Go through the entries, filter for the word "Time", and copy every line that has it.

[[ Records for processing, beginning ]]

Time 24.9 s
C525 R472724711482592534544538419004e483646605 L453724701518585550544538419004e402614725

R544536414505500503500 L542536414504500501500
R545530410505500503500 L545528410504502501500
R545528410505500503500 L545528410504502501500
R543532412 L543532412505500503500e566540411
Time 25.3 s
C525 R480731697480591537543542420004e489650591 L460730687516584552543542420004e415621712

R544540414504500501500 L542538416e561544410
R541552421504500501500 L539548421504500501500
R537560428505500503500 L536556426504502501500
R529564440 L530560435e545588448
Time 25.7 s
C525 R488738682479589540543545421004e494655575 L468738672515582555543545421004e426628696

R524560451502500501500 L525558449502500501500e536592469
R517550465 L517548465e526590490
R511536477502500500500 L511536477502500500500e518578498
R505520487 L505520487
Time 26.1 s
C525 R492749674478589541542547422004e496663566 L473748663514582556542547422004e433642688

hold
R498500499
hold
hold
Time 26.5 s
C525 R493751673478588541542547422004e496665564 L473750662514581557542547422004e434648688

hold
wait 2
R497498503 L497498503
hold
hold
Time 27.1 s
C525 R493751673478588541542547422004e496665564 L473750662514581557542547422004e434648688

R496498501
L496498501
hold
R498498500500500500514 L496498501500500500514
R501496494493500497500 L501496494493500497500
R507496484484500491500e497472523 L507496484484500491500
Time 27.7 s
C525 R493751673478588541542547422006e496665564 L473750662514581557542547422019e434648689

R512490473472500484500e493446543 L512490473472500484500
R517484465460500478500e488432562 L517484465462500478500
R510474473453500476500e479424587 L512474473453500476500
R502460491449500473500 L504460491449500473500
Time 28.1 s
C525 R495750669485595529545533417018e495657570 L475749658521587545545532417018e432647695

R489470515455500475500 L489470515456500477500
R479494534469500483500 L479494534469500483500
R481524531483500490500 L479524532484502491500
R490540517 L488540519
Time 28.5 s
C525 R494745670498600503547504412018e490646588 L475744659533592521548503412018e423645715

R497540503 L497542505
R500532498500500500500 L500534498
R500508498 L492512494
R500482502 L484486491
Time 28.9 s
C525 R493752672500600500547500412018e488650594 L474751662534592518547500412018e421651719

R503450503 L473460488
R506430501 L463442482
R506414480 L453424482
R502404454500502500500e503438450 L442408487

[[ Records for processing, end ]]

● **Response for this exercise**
Time 24.9 s
Time 25.3 s
Time 25.7 s
Time 26.1 s
Time 26.5 s
Time 27.1 s
Time 27.7 s
Time 28.1 s
Time 28.5 s
Time 28.9 s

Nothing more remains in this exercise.